Mr. Cunningham comes of a generation which in its youth saw issues clearly. Things were right,--or things were wrong. With a self-assurance born of pioneer optimism, they made their decisions and acted on them. In 1917 they made one of their self-assured decisions. England was right. Germany was wrong. War was glorious, like San Juan Hill. So America went to war.
But the war to end war turned out to be the first pitched battle in a world revolution. By entering that first battle America became embroiled in the vast, incomprehensible complexities of the European world. Ten years later, partially as a result of that participation, this nation's financial system nearly collapsed.
American standards, assumptions, beliefs have had to be re-examined in the light of those momentous changes. In that re-examination our eastern universities have played a leading role. They have tried by every means of scholarship to comprehend the new forces, the new meanings. But the going is rough. The firm, sure ground of twenty-five years ago has dissolved into quagmires of conflicting opinion.

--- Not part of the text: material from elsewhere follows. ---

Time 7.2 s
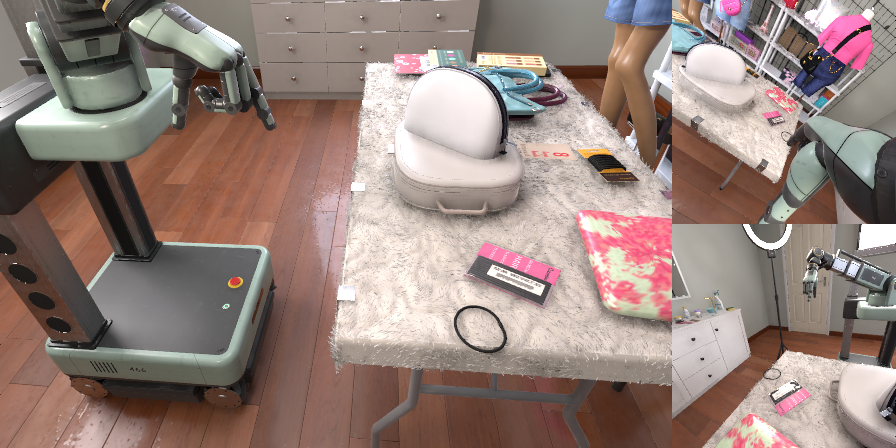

Yet Mr. Cunningham calls for the self-assured decisiveness that was characteristic of his own generation. When he witnesses the torrents of debate on the campuses of today's Ivy League, he bewails the lack of "leadership," the decay of "moral courage."
Apparently he would see the student bodies of our colleges divided into large, cohesive blocks of opinion each dedicated to a distinct, cut-and-dried party line. Perhaps that would have been possible in his day. Today it is not.
Today the majority of students in the Ivy League colleges do not see the issues of our nation in terms of absolute right and wrong. Furthermore, they doubt the wisdom of their elders who attempt to make judgments in those terms. Every thinking student has his own set of premises, draws his own conclusions from those premises. Rarely do either the premises or the conclusions agree perfectly with those of any other student. In this era of shifting assumptions mass thinking in our colleges cannot exist.
There is no dearth of leaders on the Ivy League campuses of today, only a dearth of followers. There is no lack of moral courage to make decisions, only a lack of self-assured dogmatism.